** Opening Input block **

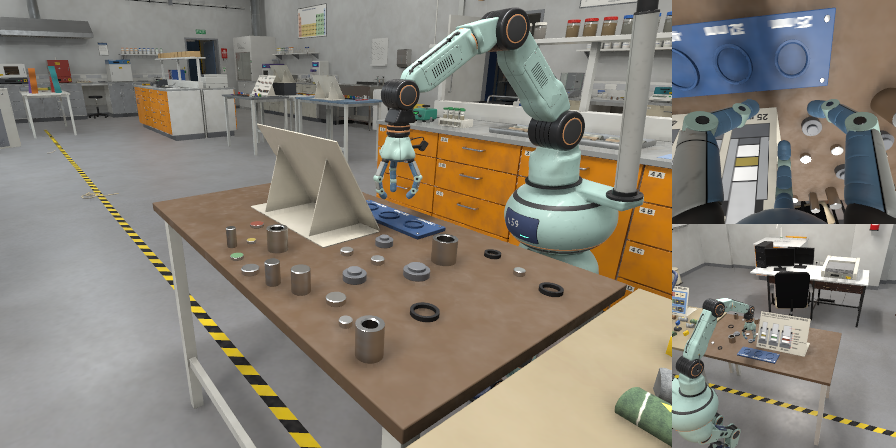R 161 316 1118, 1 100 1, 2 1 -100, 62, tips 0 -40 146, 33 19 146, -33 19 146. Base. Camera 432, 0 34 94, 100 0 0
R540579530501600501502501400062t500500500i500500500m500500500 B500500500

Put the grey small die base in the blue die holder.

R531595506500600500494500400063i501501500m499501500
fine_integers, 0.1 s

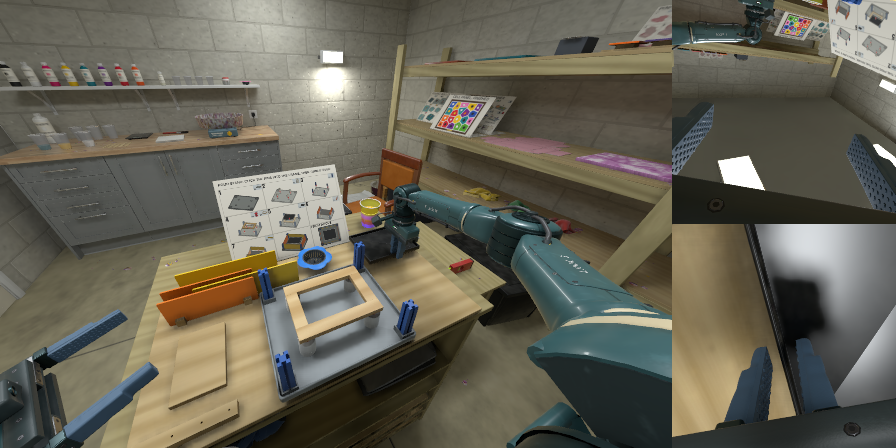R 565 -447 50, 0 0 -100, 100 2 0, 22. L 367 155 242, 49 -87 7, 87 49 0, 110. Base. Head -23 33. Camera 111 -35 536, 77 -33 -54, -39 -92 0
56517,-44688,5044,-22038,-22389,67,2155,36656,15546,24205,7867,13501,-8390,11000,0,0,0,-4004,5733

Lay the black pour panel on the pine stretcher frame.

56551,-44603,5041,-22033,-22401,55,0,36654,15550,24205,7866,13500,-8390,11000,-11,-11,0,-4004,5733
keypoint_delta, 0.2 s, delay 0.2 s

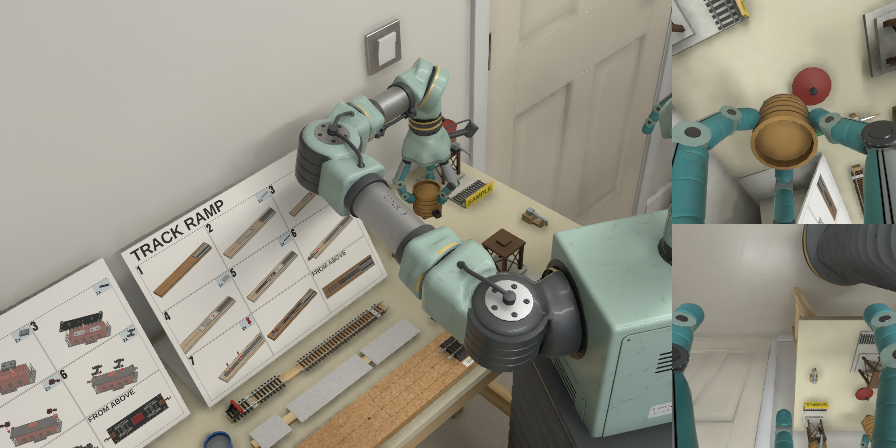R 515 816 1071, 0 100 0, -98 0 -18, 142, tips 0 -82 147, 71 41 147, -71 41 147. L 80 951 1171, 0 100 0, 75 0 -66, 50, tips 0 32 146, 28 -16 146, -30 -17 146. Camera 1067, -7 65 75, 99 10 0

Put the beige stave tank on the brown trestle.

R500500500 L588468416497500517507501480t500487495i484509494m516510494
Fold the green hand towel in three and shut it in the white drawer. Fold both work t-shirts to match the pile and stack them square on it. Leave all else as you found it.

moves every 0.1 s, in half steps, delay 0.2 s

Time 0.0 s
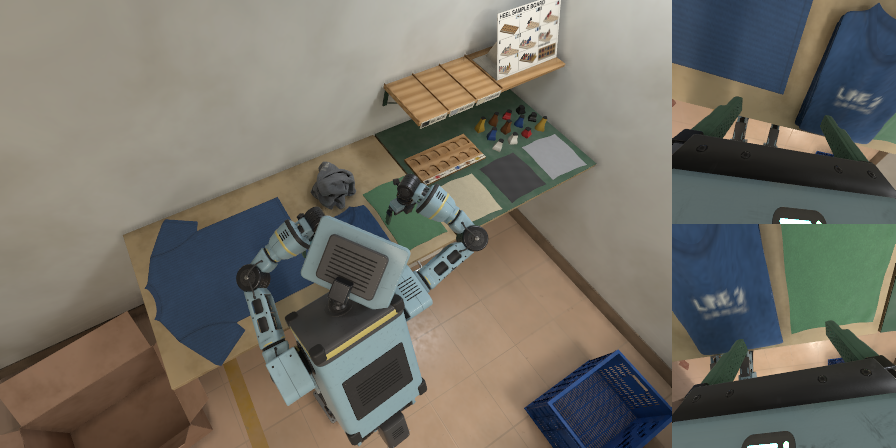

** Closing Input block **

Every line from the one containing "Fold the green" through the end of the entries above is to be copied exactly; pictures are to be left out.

Fold the green hand towel in three and shut it in the white drawer. Fold both work t-shirts to match the pile and stack them square on it. Leave all else as you found it.

moves every 0.1 s, in half steps, delay 0.2 s

Time 0.0 s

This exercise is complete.